Paris, chez Barrois l’aîné, 1813, troisième édition revue et augmentée de procédés nouveaux, d’expériences et d’observations nouvelles, in-8, demi chagrin brun raciné, auteur et titre dorés sur pièce de titre en maroquin rouge, date d’édition dorée en bas du dos, 4 fleurons dorés sur dos à 4 nerfs, plats papier raciné brun et noir, gardes papier marbré “cailloux” beige à filets multicolore, tranches mouchetées, reliure d’époque, XXXXVIII – 176 pp., signature autographe de l’auteur au dos de la page de titre, 1 planche dépliable comprenant 10 figures en noir, Avertissement, Avant-propos de la seconde édition, Explication de la planche, Table des matières.

Nicolas Appert (1749 – 1840) fut élève de bouche de la Maison ducale de Christian IV. Il s’installe à Paris vers 1780, rue des Lombards, comme confiseur. Etant intéressé par les problèmes de conservation des aliments, il effectue plusieurs expériences sur son terrain de Massy. En 1809, il met au point un procédé nouveau, l’Appertisation, récompensé par le Ministère de l’Intérieur, qui le dote d’un prix de 12 000 francs. L’industrie de la conservation vient de naître !
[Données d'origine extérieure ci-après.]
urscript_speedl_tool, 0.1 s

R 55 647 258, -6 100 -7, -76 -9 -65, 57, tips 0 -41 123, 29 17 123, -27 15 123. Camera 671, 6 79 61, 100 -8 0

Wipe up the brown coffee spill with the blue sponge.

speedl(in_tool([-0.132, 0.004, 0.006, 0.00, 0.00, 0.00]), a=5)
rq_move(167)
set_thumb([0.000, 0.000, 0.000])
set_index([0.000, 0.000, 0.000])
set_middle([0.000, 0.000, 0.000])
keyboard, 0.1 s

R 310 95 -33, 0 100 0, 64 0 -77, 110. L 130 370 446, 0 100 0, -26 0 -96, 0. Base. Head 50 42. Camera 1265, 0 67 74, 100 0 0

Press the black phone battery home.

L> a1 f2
Très belle reliure. ! Ce livre faisait partie de la  Bibliothèque culinaire de Victor Michon, qui fut l’un des plus grands cuisiniers du début du XXe siècle. Il fut formé aux fourneaux de sa mère.  Aujourd’hui encore, le Prix Victor Michon au Concours International Gastronomique d’Arpajon. fait partie des titres dont s’honorent beaucoup de chefs “étoilés”.

Cuisinier des Grands, il fut le cuisinier de l’Ambassade d’Autriche – Hongrie, située à l’Hôtel Matignon à Paris au moment de la Première Guerre mondiale. Il organisa le banquet de 3 000 couvert pour les fêtes russes, le menu offert au Roi des Belges par le président Félix Faure et le déjeuner d’Isabelle II de Castille. Mais ses recettes reflètent une cuisine à la fois bourgeoise et simple.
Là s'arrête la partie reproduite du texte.